Natural fluxes of methane greenhouse gas include wetlands, inland waters, geological, oceans, termites, wild animals, permafrost, vegetation, and chemical reactions in the atmosphere.
Methane Greenhouse Gas
Greenhouse gases work like the panes of a greenhouse. The plate of glass allows visible light in the building. Visible light has a short wavelength. The molecules of the glass are transparent to visible light, allowing it to enter. Once these waves heat up, they become longer and change into infrared. These longer wavelengths of electromagnetic radiation, which we call heat, can’t pass through the plate of glass or, in our atmospheric case, the gases.
“What you don’t want is a big blanket surrounding the Earth that’s preventing those infrared radiation wavelengths from escaping,” Dr.

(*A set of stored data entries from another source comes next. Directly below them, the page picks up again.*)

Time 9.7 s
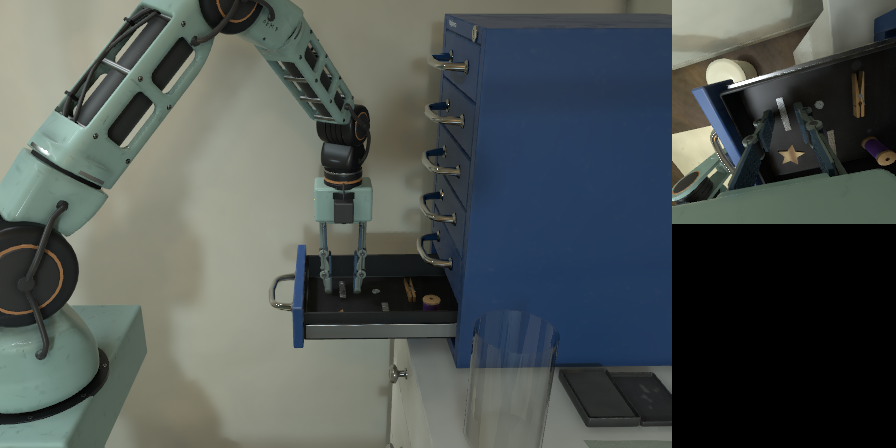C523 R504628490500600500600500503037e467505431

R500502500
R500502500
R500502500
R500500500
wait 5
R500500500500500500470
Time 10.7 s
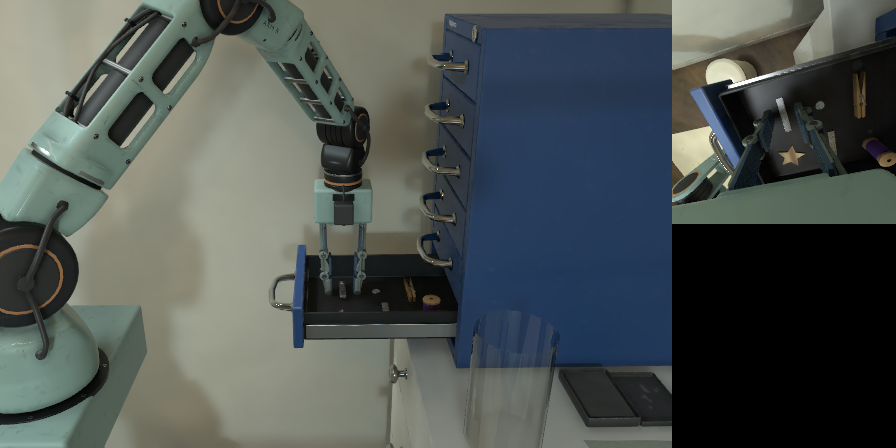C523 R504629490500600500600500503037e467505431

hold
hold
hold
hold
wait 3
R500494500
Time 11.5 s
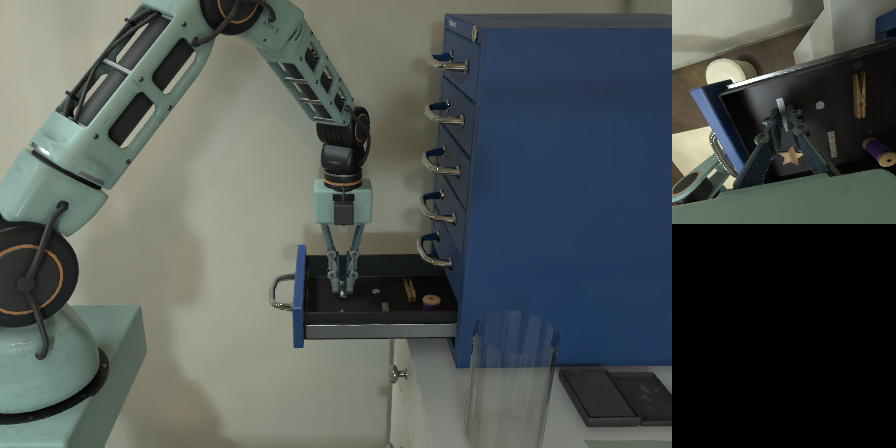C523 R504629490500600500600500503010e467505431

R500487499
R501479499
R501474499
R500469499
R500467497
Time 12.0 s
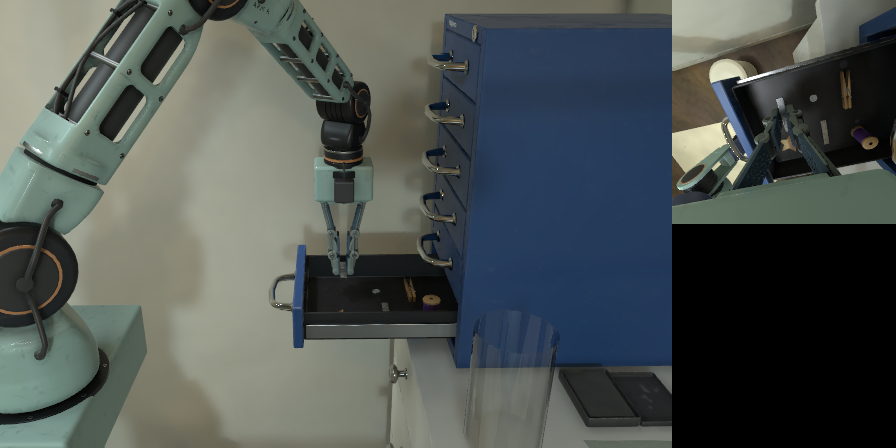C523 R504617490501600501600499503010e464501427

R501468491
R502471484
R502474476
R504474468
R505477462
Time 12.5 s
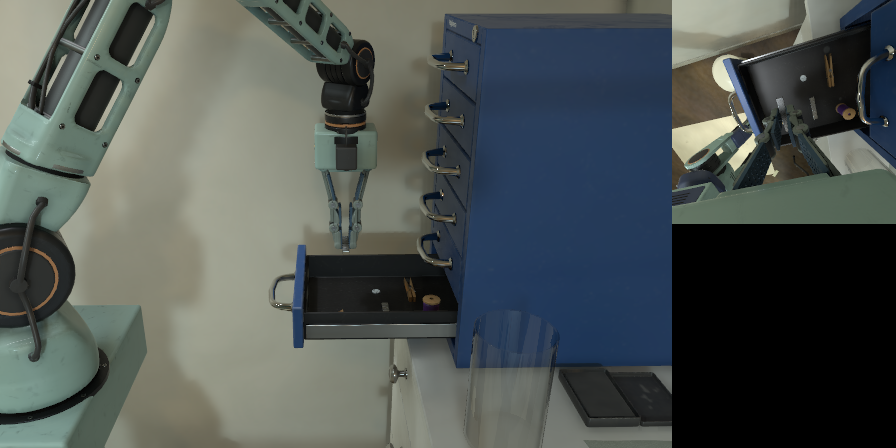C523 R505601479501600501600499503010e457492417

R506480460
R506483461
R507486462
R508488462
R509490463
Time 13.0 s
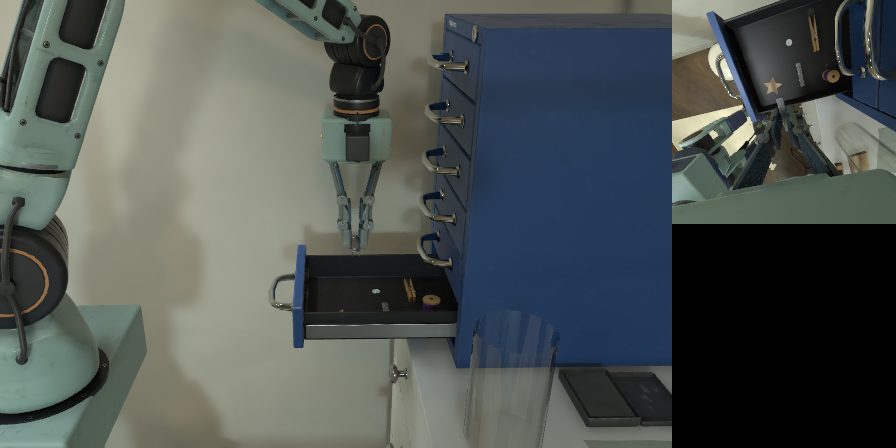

T.H. Culhane says. “Otherwise, the earth can’t regulate.”
Culhane is an Associate Professor at the Patel College of Global Sustainability at the University of South Florida. He is the Director of the Climate Mitigation and Adaptation concentration.
The buildup of heat isn’t just from the sun coming through the atmosphere and then striking the surface. It is also from the earth’s interior, like volcanoes and magma.

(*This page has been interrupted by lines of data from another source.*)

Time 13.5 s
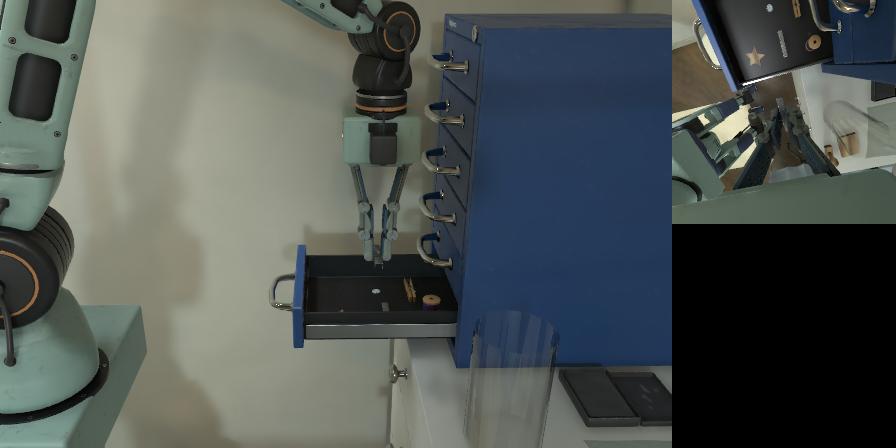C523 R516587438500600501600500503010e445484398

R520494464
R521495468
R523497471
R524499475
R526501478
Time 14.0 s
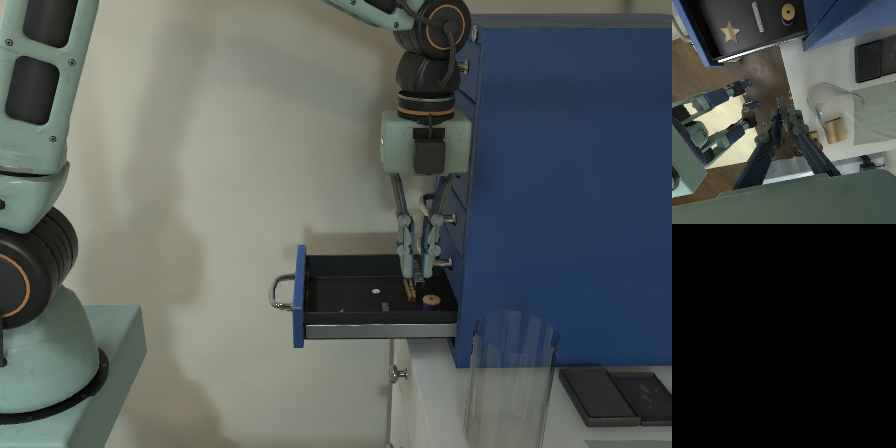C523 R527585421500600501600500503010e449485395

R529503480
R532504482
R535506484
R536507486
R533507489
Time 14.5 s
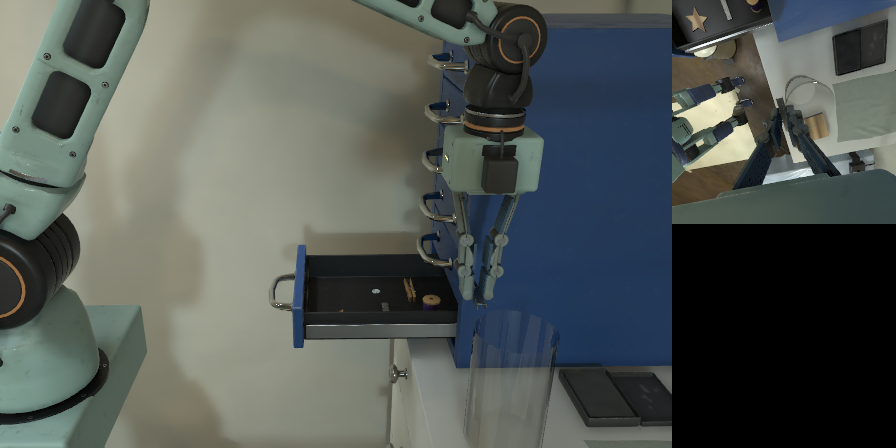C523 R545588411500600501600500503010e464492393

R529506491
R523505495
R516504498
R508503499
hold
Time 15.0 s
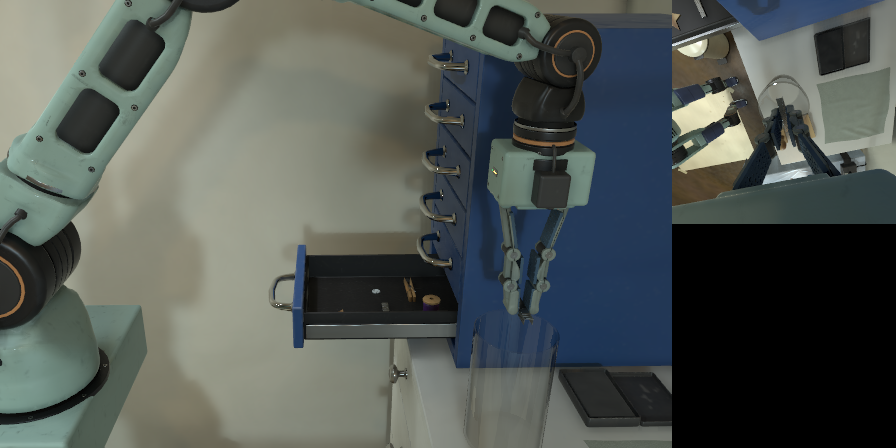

“This planet has always self-regulated by having this open window in the greenhouse, particularly at night. And we’ve started blanketing it,” Culhane explains.
Our greenhouse gases (the big hitters include water vapor (H2O), carbon dioxide (CO2), methane (CH4), and nitrous oxide (N2O)) are opaque to infrared waves. They prevent infrared waves from going through. The more we contribute to the composition of the atmospheric blanket, the more heat we will retain.

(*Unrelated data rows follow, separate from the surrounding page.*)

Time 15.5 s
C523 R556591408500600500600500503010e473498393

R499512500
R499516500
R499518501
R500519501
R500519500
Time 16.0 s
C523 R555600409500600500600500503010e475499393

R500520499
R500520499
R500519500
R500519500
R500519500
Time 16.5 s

“It’s worth knowing that the earth was blanketed by methane in the early years,” Culhane says. “But biological, chemical, and physical processes changed that.”
Culhane says that the first organisms on the earth were making methane, hence that big methane atmosphere we once had. But when oxygen-creating organisms, like cyanobacteria, evolved, the oxygen levels rose in our atmosphere, poisoned almost everything else, and a big extinction event took place.
This change drove the methanogens (organisms that produce methane) like the archaea into the deep recesses of the earth, under the ocean, under the lakes and streams, and into the bodies and cells of evolving multicellular organisms.
Meanwhile, the methanotrophic organisms (ones that eat methane) converted the methane back into carbon dioxide and water, which went to the plants. The plants then turned it back into more vegetation and more life. There was a balance. And yes, there were also some hiccups along the way prior to humans.
Cyanobacteria were putting too much oxygen in the atmosphere for what existed at that time. Today, humans are putting too much carbon dioxide, methane, and nitrous oxides into the atmosphere for what exists here today.
“And that’s a bad thing for those of us who are charismatic megafauna, like human beings, elephants, and panda bears,” Culhane says.
“Termites release an awful lot of methane,” Culhane explains, “but when we opened fossil reserves where both living methanogens and long-dead methanogens had been creating methane in massive pockets under the earth – that is when we overwhelmed the system.”
There is an enormous pool of hydrocarbons in the earth, which we’ve been burning as oil and releasing as carbon dioxide. That’s our main culprit in greenhouse gas. But coal, another plant product made from old forests, has been releasing all the methane emissions (another greenhouse gas) associated with those once-buried pockets now, too.
Due to fracking and drilling, we are releasing all this methane that’s under the surface. The methanotrophic organisms simply cannot keep pace because they mostly live under the surface.
Methane Greenhouse Gas from Cows
In addition to fracking and drilling, cows also produce a lot of methane and are often vilified in climate change conversations.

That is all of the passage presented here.